Tratamento hoje depende do projeto de vida da paciente

A forma de tratar a endometriose mudou. Em vez de olhar apenas para a extensão das lesões, a decisão tem sido guiada principalmente pelos objetivos da mulher: ela quer engravidar em breve? O principal problema é a dor? Já teve filhos? Pretende ter no futuro?

Essas respostas orientam o caminho, que pode incluir controle clínico dos sintomas, cirurgia ou encaminhamento mais cedo para técnicas de reprodução assistida. Na prática, duas pacientes com quadros semelhantes podem receber condutas diferentes, porque as prioridades e o momento de vida não são iguais.

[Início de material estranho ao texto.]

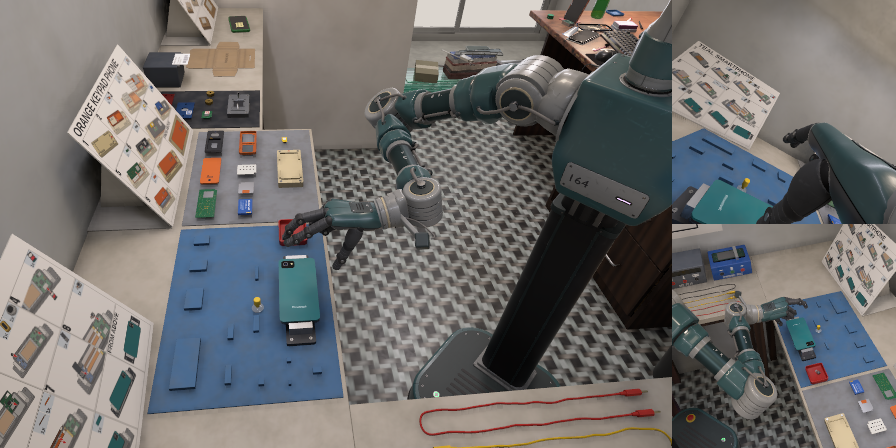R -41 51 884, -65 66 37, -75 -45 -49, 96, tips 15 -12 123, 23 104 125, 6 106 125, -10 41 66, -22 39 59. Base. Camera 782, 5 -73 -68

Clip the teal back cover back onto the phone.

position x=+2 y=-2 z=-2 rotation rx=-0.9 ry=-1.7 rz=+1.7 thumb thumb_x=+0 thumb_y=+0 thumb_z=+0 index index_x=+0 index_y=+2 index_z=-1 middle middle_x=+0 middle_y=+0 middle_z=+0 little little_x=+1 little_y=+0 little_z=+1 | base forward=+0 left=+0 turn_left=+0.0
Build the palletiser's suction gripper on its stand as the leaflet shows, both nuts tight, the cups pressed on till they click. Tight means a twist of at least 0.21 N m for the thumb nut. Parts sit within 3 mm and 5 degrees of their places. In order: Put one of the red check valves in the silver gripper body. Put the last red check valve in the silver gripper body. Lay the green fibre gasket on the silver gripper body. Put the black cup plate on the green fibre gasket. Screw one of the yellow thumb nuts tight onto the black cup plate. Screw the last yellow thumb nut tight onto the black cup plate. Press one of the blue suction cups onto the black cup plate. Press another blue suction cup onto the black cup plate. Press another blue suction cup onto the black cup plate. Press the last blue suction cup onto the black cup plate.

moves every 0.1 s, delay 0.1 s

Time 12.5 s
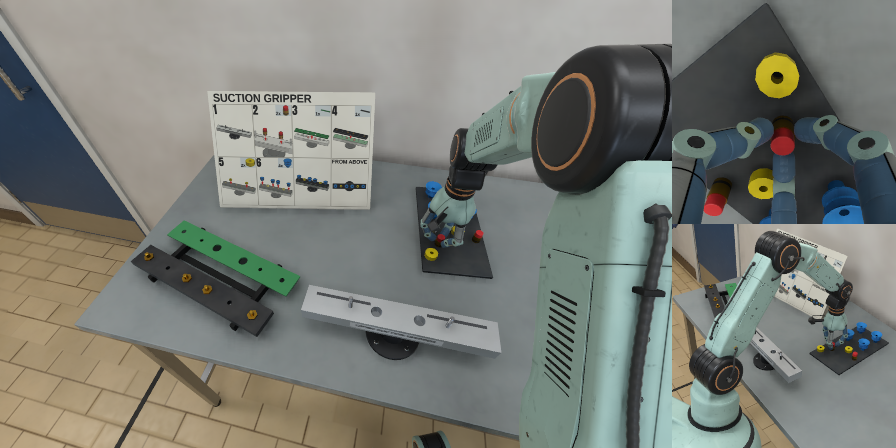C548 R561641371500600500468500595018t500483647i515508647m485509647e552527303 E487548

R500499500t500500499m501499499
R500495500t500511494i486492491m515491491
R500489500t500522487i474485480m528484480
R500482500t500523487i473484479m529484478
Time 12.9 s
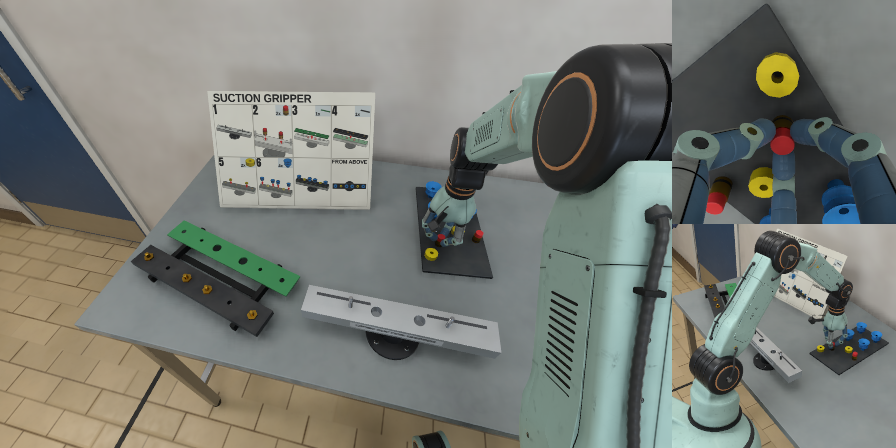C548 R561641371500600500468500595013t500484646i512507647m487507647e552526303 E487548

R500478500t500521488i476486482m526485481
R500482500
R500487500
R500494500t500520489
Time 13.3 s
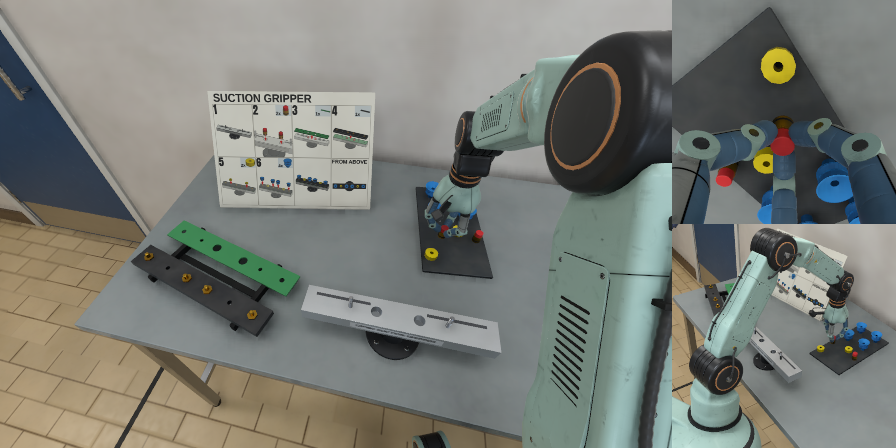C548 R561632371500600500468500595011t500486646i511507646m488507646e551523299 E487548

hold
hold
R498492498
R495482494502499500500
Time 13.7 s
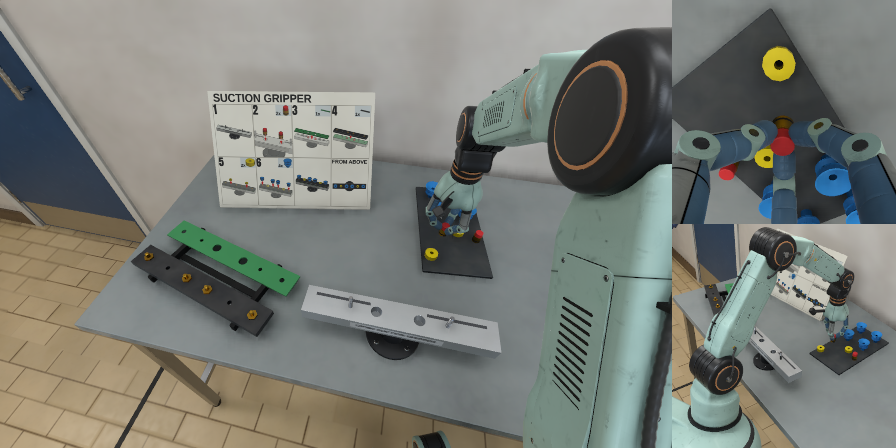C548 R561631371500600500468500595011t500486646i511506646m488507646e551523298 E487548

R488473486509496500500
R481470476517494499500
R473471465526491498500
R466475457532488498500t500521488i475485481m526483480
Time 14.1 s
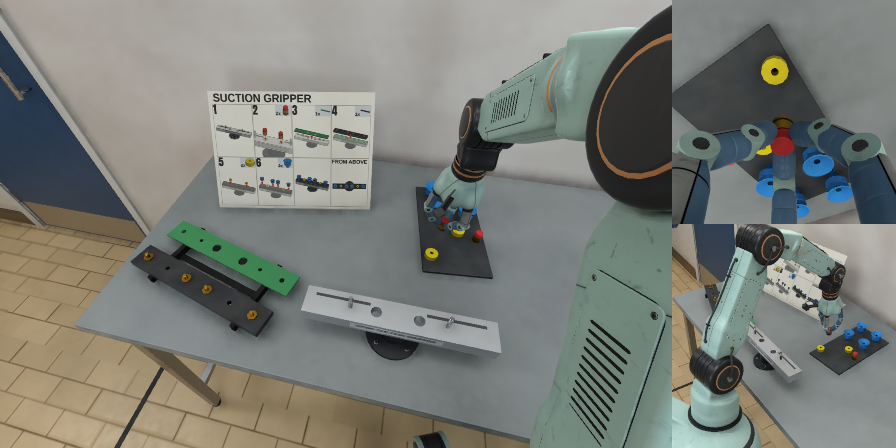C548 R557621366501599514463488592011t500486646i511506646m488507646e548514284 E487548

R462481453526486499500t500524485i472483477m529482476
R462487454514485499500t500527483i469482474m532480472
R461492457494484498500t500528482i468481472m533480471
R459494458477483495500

Cirurgia ajuda, mas nem sempre é a melhor saída

Outro ponto central é desfazer a ideia de que operar significa curar. A cirurgia pode ser uma ferramenta importante, mas precisa ter indicação bem definida e objetivos claros. Procedimentos repetidos nos ovários, por exemplo, podem comprometer a reserva ovariana.

O médico explica que a decisão cirúrgica deve considerar fatores como idade, intensidade da dor, localização das lesões, reserva ovariana e desejo reprodutivo. “Mais importante do que operar é indicar a cirurgia no momento certo”, alerta Maia.

No cenário atual, especialistas reforçam que existe tratamento — e que a pior decisão é se conformar com a dor ou acreditar que “não tem jeito”. Ouvir o próprio corpo e buscar avaliação diante de sintomas persistentes pode reduzir anos de sofrimento e fazer diferença tanto na qualidade de vida quanto no futuro reprodutivo.